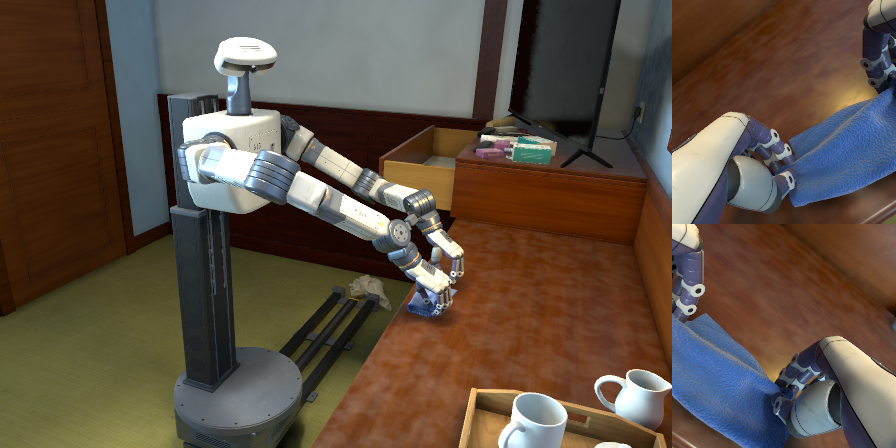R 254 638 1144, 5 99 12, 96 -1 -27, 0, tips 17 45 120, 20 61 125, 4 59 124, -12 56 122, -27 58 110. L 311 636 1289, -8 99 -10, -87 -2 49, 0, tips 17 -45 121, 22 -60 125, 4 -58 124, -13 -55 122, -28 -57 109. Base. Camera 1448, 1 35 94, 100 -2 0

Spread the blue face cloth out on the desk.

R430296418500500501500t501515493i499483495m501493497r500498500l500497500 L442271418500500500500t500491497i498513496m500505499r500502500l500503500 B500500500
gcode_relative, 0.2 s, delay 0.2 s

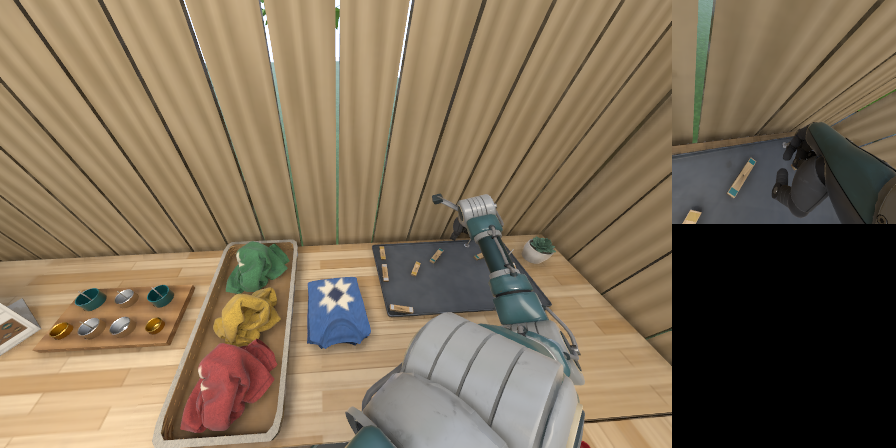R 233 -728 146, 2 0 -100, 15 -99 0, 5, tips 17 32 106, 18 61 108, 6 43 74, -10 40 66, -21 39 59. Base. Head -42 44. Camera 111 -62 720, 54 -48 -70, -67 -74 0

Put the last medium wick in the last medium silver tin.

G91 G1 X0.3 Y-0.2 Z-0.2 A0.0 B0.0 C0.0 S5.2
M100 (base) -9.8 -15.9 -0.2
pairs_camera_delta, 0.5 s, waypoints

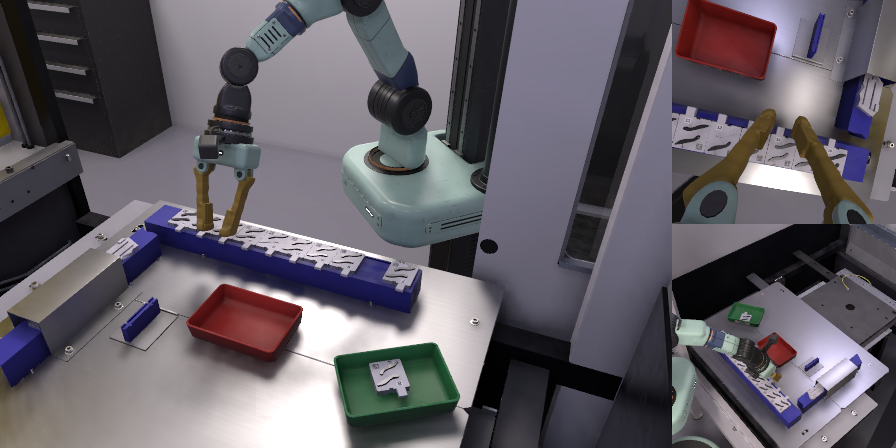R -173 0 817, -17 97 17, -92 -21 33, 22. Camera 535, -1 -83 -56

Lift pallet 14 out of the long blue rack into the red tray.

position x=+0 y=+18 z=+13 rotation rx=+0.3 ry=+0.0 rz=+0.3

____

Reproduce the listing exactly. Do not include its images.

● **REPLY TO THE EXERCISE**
R 254 638 1144, 5 99 12, 96 -1 -27, 0, tips 17 45 120, 20 61 125, 4 59 124, -12 56 122, -27 58 110. L 311 636 1289, -8 99 -10, -87 -2 49, 0, tips 17 -45 121, 22 -60 125, 4 -58 124, -13 -55 122, -28 -57 109. Base. Camera 1448, 1 35 94, 100 -2 0

Spread the blue face cloth out on the desk.

R430296418500500501500t501515493i499483495m501493497r500498500l500497500 L442271418500500500500t500491497i498513496m500505499r500502500l500503500 B500500500
gcode_relative, 0.2 s, delay 0.2 s

R 233 -728 146, 2 0 -100, 15 -99 0, 5, tips 17 32 106, 18 61 108, 6 43 74, -10 40 66, -21 39 59. Base. Head -42 44. Camera 111 -62 720, 54 -48 -70, -67 -74 0

Put the last medium wick in the last medium silver tin.

G91 G1 X0.3 Y-0.2 Z-0.2 A0.0 B0.0 C0.0 S5.2
M100 (base) -9.8 -15.9 -0.2
pairs_camera_delta, 0.5 s, waypoints

R -173 0 817, -17 97 17, -92 -21 33, 22. Camera 535, -1 -83 -56

Lift pallet 14 out of the long blue rack into the red tray.

position x=+0 y=+18 z=+13 rotation rx=+0.3 ry=+0.0 rz=+0.3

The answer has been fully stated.